From quadratic form to vertex form
The vertex form of a vertical parabola is
$$
y = a(x - h)^2 + k,
$$
where $(h,k)$ is the vertex.
The connection between
$$
y = ax^2 + bx + c
\quad\text{and}\quad
y = a(x - h)^2 + k
$$
is obtained by completing the square (handled elsewhere). The key geometric facts:
- Vertex:
$$
h = -\frac{b}{2a}, \qquad k = f(h) = a h^2 + b h + c.
$$ - If $a>0$, the parabola opens upward; if $a<0$, it opens downward.
- The axis of symmetry is the vertical line $x = h$.
Once the equation is in the form
$$
(x - h)^2 = 4p(y - k),
$$
the focus, directrix, and $p$ can be read off as before. The relationship between $a$ and $p$ here is
$$
a = \frac{1}{4p}
\quad \text{for vertical parabolas in vertex form}.
$$
Graphing parabolas from their equations
Graphing a parabola efficiently uses its geometric features.
For a vertical parabola in vertex form
$$
(x - h)^2 = 4p(y - k) \quad \text{or} \quad y = a(x - h)^2 + k,
$$
one can:
- Identify the vertex $(h,k)$.
- Determine whether it opens up or down from the sign of $p$ (or $a$).
- Find the focus and directrix using $p$.

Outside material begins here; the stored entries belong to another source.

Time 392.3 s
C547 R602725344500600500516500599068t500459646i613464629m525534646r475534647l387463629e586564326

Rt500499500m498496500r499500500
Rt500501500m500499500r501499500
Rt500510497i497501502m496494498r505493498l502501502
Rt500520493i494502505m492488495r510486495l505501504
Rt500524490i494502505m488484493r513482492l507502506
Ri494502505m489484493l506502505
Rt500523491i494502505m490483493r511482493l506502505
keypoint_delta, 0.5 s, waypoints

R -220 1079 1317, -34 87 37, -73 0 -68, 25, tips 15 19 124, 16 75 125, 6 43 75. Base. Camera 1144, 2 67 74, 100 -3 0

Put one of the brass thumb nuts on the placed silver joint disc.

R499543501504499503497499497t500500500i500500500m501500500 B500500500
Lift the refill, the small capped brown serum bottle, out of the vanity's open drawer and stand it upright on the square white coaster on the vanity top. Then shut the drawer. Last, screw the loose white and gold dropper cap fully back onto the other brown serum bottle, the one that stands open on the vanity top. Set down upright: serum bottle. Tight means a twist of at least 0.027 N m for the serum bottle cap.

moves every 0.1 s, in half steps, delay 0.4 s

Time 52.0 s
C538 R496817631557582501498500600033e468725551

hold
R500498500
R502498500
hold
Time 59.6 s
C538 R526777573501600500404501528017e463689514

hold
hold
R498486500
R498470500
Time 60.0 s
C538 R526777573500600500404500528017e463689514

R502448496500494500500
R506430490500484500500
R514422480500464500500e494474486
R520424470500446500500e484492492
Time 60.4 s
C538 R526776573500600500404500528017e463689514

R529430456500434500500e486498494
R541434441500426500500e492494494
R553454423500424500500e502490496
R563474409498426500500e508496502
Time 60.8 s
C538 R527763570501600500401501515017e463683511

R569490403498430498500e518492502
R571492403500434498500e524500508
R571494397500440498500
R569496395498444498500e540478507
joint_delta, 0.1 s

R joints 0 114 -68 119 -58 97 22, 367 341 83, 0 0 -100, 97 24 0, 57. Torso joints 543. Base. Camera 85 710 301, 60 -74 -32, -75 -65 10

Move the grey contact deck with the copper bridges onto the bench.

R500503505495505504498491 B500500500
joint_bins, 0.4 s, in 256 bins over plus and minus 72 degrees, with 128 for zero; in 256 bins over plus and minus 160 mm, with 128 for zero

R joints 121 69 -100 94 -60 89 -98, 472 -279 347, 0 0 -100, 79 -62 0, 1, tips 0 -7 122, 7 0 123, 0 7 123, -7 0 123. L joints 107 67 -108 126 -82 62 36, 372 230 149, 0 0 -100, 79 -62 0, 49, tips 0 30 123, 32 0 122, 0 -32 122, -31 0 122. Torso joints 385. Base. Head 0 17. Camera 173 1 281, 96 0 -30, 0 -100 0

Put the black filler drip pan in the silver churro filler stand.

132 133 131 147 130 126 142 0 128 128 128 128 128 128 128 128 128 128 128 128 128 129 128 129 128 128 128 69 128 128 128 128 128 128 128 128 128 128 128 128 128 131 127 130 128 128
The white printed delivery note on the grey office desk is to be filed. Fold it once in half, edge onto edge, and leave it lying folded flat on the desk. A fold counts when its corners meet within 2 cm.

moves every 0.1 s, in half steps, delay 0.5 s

- Optionally, plot the endpoints of the latus rectum to gauge the shape near the focus.
- Sketch the symmetric curve with respect to the axis of symmetry.
For a horizontal parabola in the form
$$
(y - k)^2 = 4p(x - h),
$$
the procedure is similar, but openings are left or right, and the axis of symmetry is horizontal.
Parabolas as conic sections
Within the broader study of conic sections, parabolas correspond to the case where the plane cuts the cone parallel to a generating line of the cone. Analytically, parabolas can be characterized by their eccentricity:
- The eccentricity of a parabola is $e = 1$.
This fits into the general pattern (for conics):
- Ellipses: $0 < e < 1$.
- Parabolas: $e = 1$.
- Hyperbolas: $e > 1$.
In the parabola case, the equality of distances to the focus and directrix exactly matches the eccentricity being $1$.
Applications of parabolas (geometric viewpoint)
Several physical and geometric phenomena naturally involve parabolas:
- Reflective property: A ray coming in parallel to the axis of symmetry of a parabola reflects off the parabolic curve and passes through the focus (for ideal reflections). This is used in:
- Satellite dishes.
- Parabolic mirrors in telescopes.
- Car headlights and flashlights.
- Projectile motion (idealized): In a uniform gravitational field with no air resistance, the path of a projectile thrown with an initial velocity is a parabola in the $x$–$y$ plane.
These applications rely heavily on the geometric and analytic properties of parabolas developed in this chapter.